There are a few exceptions, though. One is the framework I’ve been using for my trivial web application. It’s called Sinatra, and is not much more than a thin layer of syntactic sugar sprinkled on top of HTTP.

I don’t need widgets or a sophisticated templating system, as the look and feel has been supplied to me by the corporate web design team. I don’t even need a database, because my application just needs to pull data from one system and push/pull it with another, via REST APIs. The Ruby rest-client Gem makes that easy; it basically does for REST calls what Sinatra does for HTTP servers. So Sinatra gets the job done. Rails is a faster way to get CRUD apps started, but if you have a problem that isn’t CRUD, I’d suggest checking out Sinatra.

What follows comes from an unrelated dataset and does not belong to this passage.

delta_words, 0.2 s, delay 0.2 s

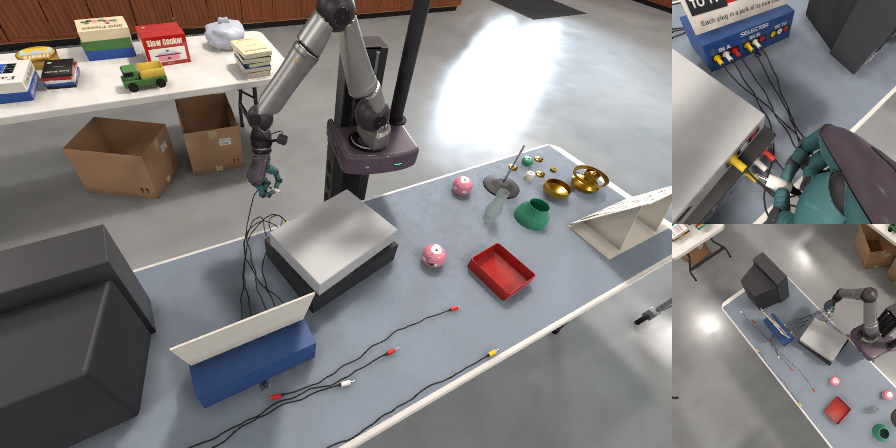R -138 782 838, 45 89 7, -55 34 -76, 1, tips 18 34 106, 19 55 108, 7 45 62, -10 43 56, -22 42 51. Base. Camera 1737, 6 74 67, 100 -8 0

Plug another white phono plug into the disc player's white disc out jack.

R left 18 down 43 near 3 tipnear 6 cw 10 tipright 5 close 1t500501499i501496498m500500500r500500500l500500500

Ruby tends to lend itself to these kinds of domain-specific languages. For instance, here’s a function which implements locking using a temporary lock file and the POSIX flock call, to ensure exclusive access between multiple processes:

LOCK_FILE='/tmp/lockfile.tmp'

def exclusively
  File.open(LOCK_FILE, File::CREAT|File::RDWR, 0644) do |file|
    file.flock(File::LOCK_EX)
    yield
    file.flock(File::LOCK_UN)
  end
end

You can then put a lock around some access to a resource like this:

puts "Entering exclusivity zone..."
exclusively do
  puts "I'm in!"
  sleep 20 # simulate access to slow resource
  puts "Exiting exclusivity zone..."
end

For more elaborate lock file requirements, there’s the lockfile gem.